Wednesday, April 8, 2015

Day 63 - Barfy is the New Black

I can take zero credit for this post title.  My friend and inventor of the word "barfy" suggested it, and I love it.  I've just been waiting for the right day, and unfortunately, today is that day.  My stomach is really churning today.  While it is something that I have come to expect in the days after these treatments, it is always unwelcome and uncomfortable.  I am able to eat and keep food down, which is good.  There has been no actual barfing..just nausea.  I've been staying on top of all of my nausea meds, and I do think that they help.  I cannot cannot imagine what it would be like with out them.

One of my anti-nausea meds is a steroid that I don't love taking.  I think that it is making my weight creep back up a little bit, and I don't like that.  But it does seem to help my stomach, and I know that I should not be concerned about my weight right now.  I don't want to be overweight and bald though (yes, I just said that).  Vanity can still play somewhat of a role during cancer, right?

My food tastes are so funny these days.  On super barfy days, I really just eat whatever sounds good, and desires vary widely on any given day.  I've craved beans (black beans, refried beans, white beans, kidney beans...I sound like Forrest Gump right now), grits, bread, lemon ice, soup (lots and lots of soup), potatoes, smoothies.  The list probably goes on, but those are top of mind right now.  The beans thing is pretty funny, but not a bad craving to have.  Probably one of the healthier ones that I have these days.  I must need the vitamins and maybe the fiber.  Soup and smoothies are on the healthier side of things too..at least I can sneak some veggies into both. I eat like a real human on non-barfy days.

One of my favorite recipes (it's been a favorite for years) is one that my uncle made for me a long time ago.  It is white pasta with white beans.  Basically penne pasta, white beans, garlic, crushed red pepper, and cheese.  I suppose that the cheese could be optional, but why should it be? To me, that dish is the ultimate comfort food.  It's just so good.  I think that I have made it at least 3 times since my diagnosis, and Mike does not like it so a recipe lasts me for several days.  Bonus.

Anyway, for someone who is barfy, that is a lot of talk about food.  My food intake is a bit nuts these days so why not talk about it. I have talked about almost everything else on this blog.

I took a quick trip to the doctor's office for my Neulasta shot and will be doctor-free until Monday of next week.  The Neulasta shot makes my face turn bright red for a day or two after I get it.  It's kind of strange, but I guess it is a side-effect of the Neulasta trying to re-build blood cells.  Who knows.

The nurse who administered my chemo yesterday asked me if I was also a nurse. I guess my knowledge of cancer-related medical jargon makes me seem like I have actual experience in the medical field.  Thank you, internet.

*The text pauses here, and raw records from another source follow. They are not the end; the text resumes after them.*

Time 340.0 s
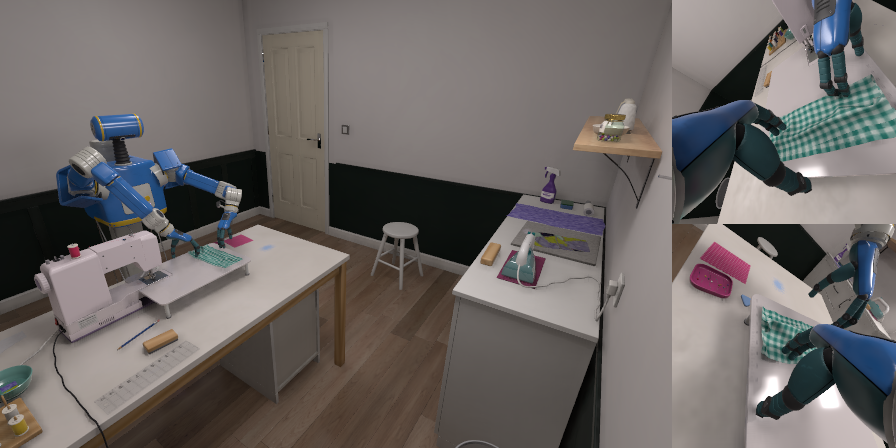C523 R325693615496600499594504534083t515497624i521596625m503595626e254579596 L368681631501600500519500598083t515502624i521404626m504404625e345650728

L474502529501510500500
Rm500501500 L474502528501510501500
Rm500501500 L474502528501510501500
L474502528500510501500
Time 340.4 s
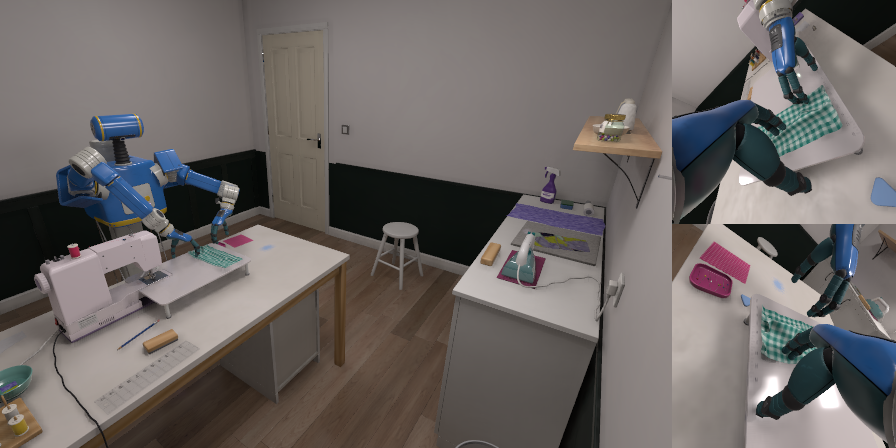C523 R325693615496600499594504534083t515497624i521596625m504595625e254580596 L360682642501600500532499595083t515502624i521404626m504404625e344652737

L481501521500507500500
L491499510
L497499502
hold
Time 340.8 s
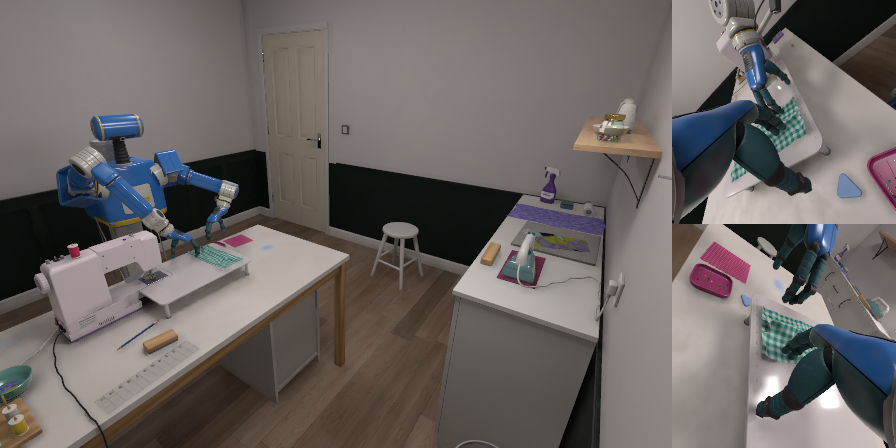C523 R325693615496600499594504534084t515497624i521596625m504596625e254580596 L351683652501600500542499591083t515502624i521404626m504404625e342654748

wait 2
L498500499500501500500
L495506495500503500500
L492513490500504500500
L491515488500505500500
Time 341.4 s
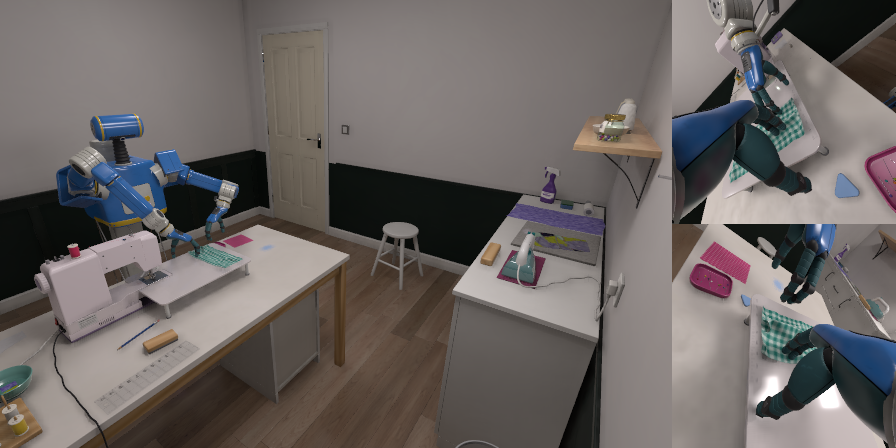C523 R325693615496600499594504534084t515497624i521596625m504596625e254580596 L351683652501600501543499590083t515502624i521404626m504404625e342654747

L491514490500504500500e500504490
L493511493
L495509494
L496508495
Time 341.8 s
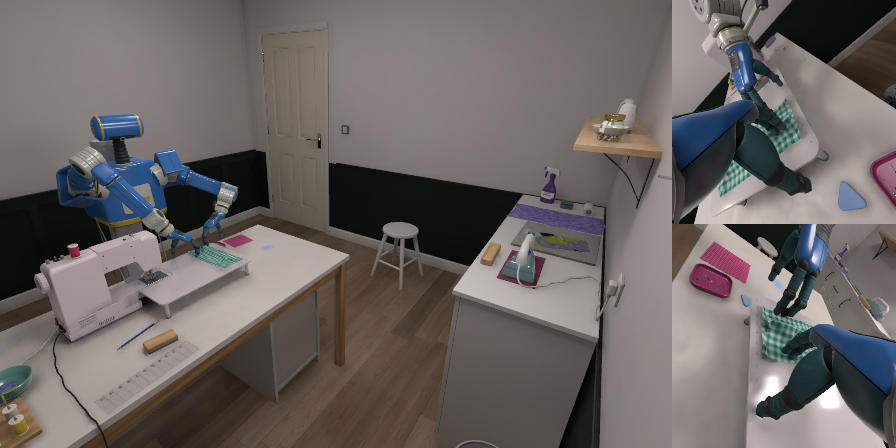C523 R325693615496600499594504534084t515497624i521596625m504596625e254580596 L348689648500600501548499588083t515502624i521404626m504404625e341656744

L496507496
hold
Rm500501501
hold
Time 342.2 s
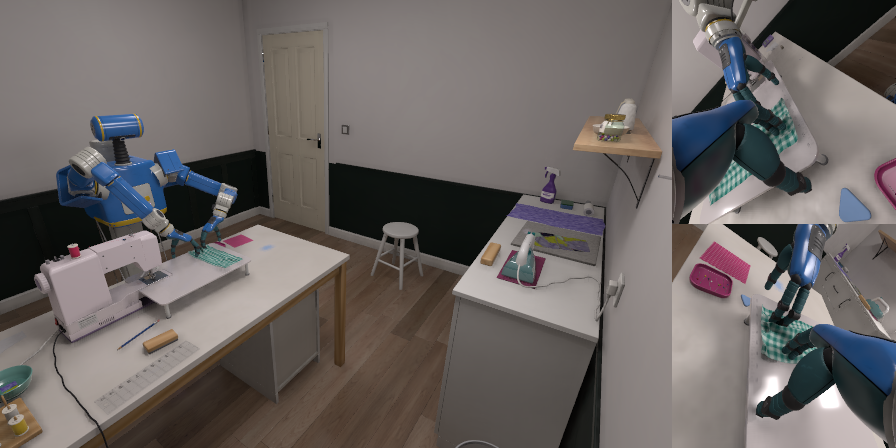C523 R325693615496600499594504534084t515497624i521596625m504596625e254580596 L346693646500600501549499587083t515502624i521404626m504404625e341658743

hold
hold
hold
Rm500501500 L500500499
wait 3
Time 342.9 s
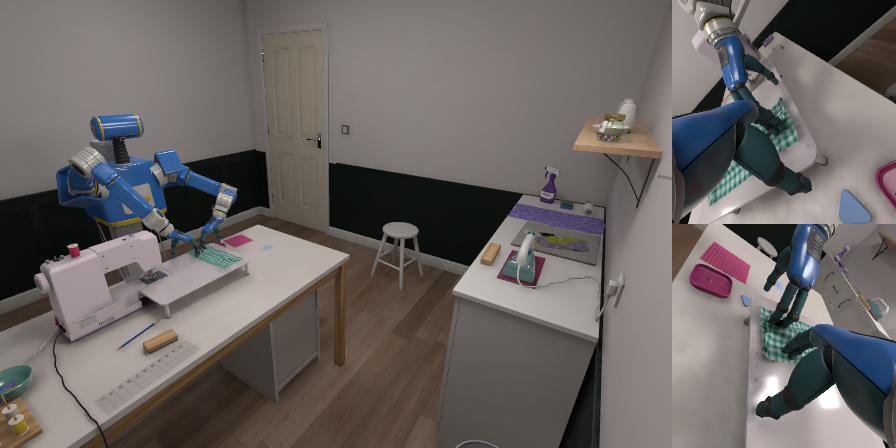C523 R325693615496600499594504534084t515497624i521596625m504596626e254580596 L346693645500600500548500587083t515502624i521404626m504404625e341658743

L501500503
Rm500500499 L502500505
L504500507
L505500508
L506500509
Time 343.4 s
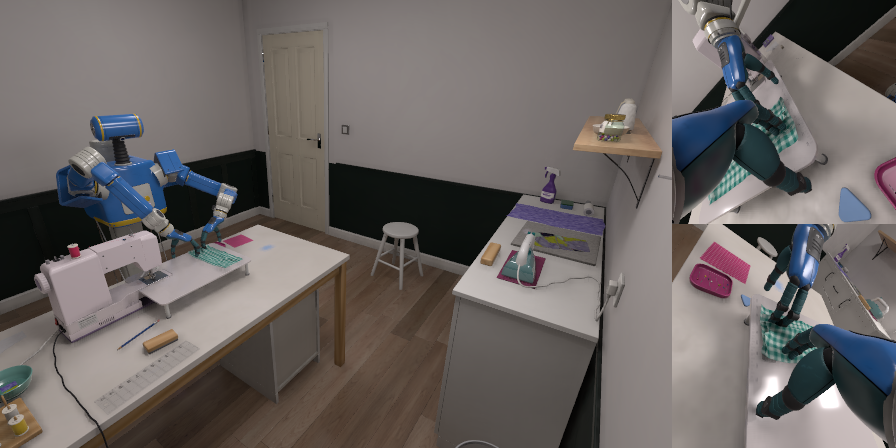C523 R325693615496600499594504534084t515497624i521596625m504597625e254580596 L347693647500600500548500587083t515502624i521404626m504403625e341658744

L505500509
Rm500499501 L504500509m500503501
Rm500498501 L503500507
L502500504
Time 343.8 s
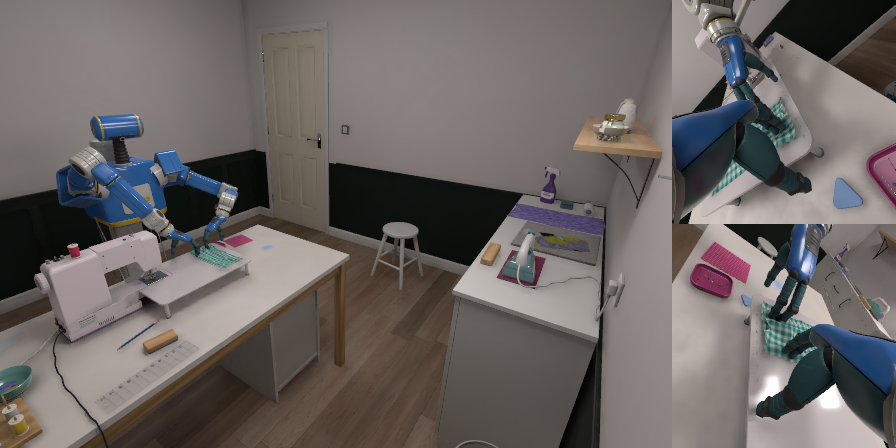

I managed a slow walk around the block during a break from work today, and it felt good to get some mild exercise and fresh air.  I walk daily if I can, and I know that it helps me to step away from my computer for several minutes at a time.  

A blog reader and someone with much chemo experience said that she used to call chemo "drano" because of its toxicity, but a friend of her suggested that she change her mindset and call it "healing juice."  I like that very much and will happily use it. So much of this is mental.